The war in Syria, which began with largely peace protests in March 2011, has evolved into a civil war with sectarian overtones that has left more than 140,000 people dead.
It has also heightened sectarian tensions between Shia and Sunni Muslims in Lebanon, causing insecurity and political gridlock.
Violence from the conflict spilled over into Lebanon Saturday, when a suicide bomber killed himself and three soldiers at a Lebanese army checkpoint in the border town of Arsal, Lebanese security sources said.
Arsal is home to thousands of Syrian refugees but also Syrian rebels and their Lebanese allies who have fled a Syrian army advance on the Syrian side of the border.
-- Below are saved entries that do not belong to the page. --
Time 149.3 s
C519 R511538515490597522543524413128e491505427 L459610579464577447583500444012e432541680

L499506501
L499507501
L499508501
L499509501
Three other soldiers were wounded, the sources said.
Lebanese Sunnis accuse the Lebanese army of conspiring with forces loyal to Assad and the Lebanese Shia armed group, Hezbollah, which has sent fighters into Syria to support Assad against Sunni rebels.
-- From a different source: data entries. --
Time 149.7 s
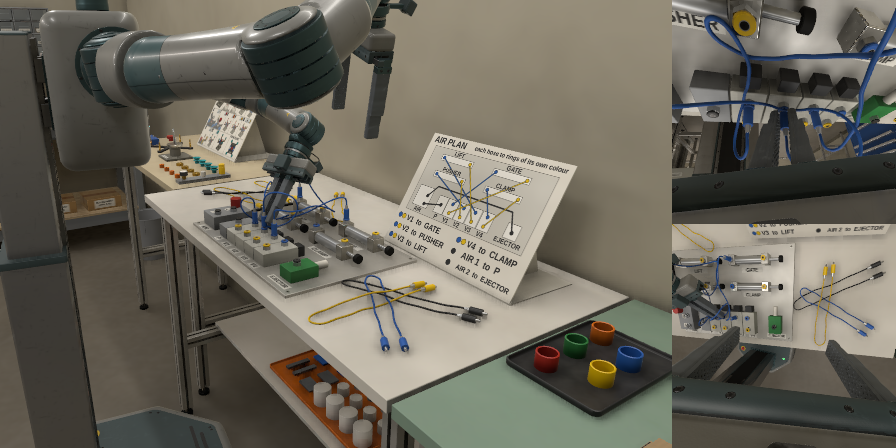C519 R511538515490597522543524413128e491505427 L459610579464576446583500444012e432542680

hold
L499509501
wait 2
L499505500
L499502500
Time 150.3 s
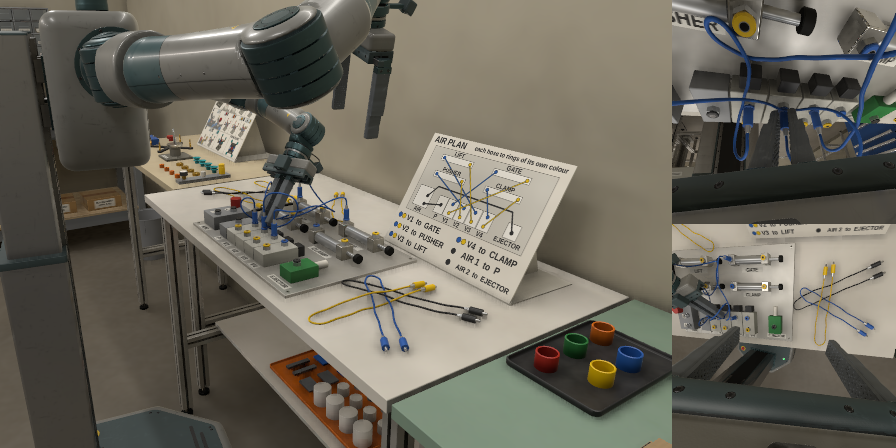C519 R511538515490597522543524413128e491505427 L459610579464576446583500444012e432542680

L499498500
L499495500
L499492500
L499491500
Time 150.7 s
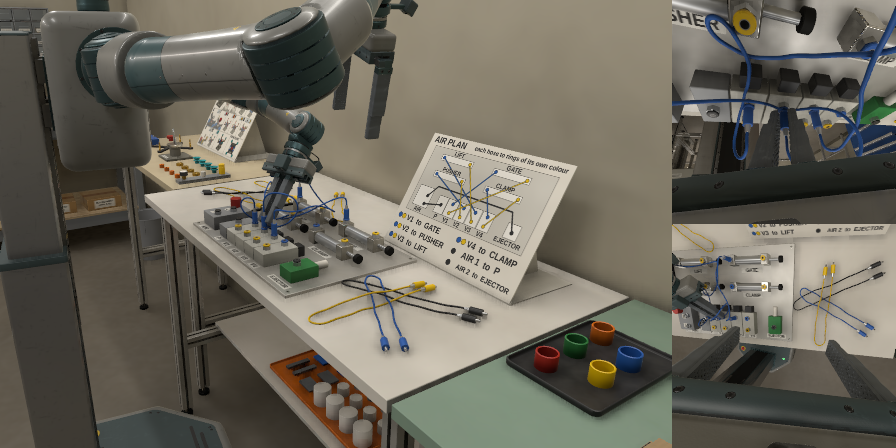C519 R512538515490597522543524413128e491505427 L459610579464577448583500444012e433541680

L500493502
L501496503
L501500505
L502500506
The attack hit just hours after a speech by Hezbollah leader Sayyed Hassan Nasrallah, who said he was protecting Lebanon by fighting in Syria against Sunni rebels.
"Some in Lebanon say the resistance (Hezbollah) has nothing to do with Syria," Nasrallah told supporters Saturday via a television link from an undisclosed location in Lebanon.
He added that he sent forces into a foreign war in Syria because if he didn't, Sunni rebels would eliminate everyone in Lebanon if they won in Syria, Reuters reported.
"The problem in Lebanon is not that Hezbollah went to Syria, but that we were late in doing so," Nasrallah said. "This resistance will remain solid, with its head held high, protecting its people and its nation."
Nearly 2.5 million Syrians have fled to Egypt, Iraq, Jordan, Lebanon or Turkey since the conflict erupted in 2011. By the end of 2014, Syrian refugees are expected to number more than 4.1 million.
“Syria has become the great tragedy of this century — a disgraceful humanitarian calamity with suffering and displacement unparalleled in recent history,” said Antonio Gutteres, the United Nations High Commissioner for Refugees, last September.
Of the current refugees, more than 1.3 million are under the age of 18.